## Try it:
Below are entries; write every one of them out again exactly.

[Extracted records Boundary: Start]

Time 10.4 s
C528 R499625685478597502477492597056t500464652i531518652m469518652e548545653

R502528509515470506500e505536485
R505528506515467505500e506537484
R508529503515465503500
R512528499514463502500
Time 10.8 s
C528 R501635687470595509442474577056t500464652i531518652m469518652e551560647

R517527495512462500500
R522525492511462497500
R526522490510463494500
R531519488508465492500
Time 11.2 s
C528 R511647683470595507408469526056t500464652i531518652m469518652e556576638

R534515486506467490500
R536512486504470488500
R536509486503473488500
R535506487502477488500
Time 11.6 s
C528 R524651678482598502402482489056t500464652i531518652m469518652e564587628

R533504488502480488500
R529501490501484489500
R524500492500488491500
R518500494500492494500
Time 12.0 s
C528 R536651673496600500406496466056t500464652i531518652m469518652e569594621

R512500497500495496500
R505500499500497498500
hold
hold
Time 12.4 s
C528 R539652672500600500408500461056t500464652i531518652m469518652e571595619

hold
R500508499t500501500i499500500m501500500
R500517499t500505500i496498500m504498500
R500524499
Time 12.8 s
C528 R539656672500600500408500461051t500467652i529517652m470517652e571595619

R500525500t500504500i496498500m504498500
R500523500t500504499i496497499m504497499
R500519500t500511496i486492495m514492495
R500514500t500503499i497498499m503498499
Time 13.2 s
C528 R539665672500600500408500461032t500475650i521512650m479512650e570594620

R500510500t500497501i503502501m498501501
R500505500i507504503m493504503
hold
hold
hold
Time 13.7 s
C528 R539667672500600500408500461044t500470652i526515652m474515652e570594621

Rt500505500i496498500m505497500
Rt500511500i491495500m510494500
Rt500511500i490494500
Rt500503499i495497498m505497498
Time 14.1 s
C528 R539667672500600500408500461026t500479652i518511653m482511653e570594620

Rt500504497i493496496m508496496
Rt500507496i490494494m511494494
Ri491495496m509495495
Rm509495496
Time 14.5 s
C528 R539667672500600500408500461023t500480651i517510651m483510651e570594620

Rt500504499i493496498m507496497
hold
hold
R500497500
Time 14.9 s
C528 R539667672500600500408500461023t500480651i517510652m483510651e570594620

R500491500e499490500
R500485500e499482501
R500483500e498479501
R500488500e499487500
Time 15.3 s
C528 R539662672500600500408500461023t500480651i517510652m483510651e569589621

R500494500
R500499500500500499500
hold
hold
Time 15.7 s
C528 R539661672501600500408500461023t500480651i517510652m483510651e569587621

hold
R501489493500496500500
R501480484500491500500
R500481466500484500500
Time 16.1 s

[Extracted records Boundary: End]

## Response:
Time 10.4 s
C528 R499625685478597502477492597056t500464652i531518652m469518652e548545653

R502528509515470506500e505536485
R505528506515467505500e506537484
R508529503515465503500
R512528499514463502500
Time 10.8 s
C528 R501635687470595509442474577056t500464652i531518652m469518652e551560647

R517527495512462500500
R522525492511462497500
R526522490510463494500
R531519488508465492500
Time 11.2 s
C528 R511647683470595507408469526056t500464652i531518652m469518652e556576638

R534515486506467490500
R536512486504470488500
R536509486503473488500
R535506487502477488500
Time 11.6 s
C528 R524651678482598502402482489056t500464652i531518652m469518652e564587628

R533504488502480488500
R529501490501484489500
R524500492500488491500
R518500494500492494500
Time 12.0 s
C528 R536651673496600500406496466056t500464652i531518652m469518652e569594621

R512500497500495496500
R505500499500497498500
hold
hold
Time 12.4 s
C528 R539652672500600500408500461056t500464652i531518652m469518652e571595619

hold
R500508499t500501500i499500500m501500500
R500517499t500505500i496498500m504498500
R500524499
Time 12.8 s
C528 R539656672500600500408500461051t500467652i529517652m470517652e571595619

R500525500t500504500i496498500m504498500
R500523500t500504499i496497499m504497499
R500519500t500511496i486492495m514492495
R500514500t500503499i497498499m503498499
Time 13.2 s
C528 R539665672500600500408500461032t500475650i521512650m479512650e570594620

R500510500t500497501i503502501m498501501
R500505500i507504503m493504503
hold
hold
hold
Time 13.7 s
C528 R539667672500600500408500461044t500470652i526515652m474515652e570594621

Rt500505500i496498500m505497500
Rt500511500i491495500m510494500
Rt500511500i490494500
Rt500503499i495497498m505497498
Time 14.1 s
C528 R539667672500600500408500461026t500479652i518511653m482511653e570594620

Rt500504497i493496496m508496496
Rt500507496i490494494m511494494
Ri491495496m509495495
Rm509495496
Time 14.5 s
C528 R539667672500600500408500461023t500480651i517510651m483510651e570594620

Rt500504499i493496498m507496497
hold
hold
R500497500
Time 14.9 s
C528 R539667672500600500408500461023t500480651i517510652m483510651e570594620

R500491500e499490500
R500485500e499482501
R500483500e498479501
R500488500e499487500
Time 15.3 s
C528 R539662672500600500408500461023t500480651i517510652m483510651e569589621

R500494500
R500499500500500499500
hold
hold
Time 15.7 s
C528 R539661672501600500408500461023t500480651i517510652m483510651e569587621

hold
R501489493500496500500
R501480484500491500500
R500481466500484500500
Time 16.1 s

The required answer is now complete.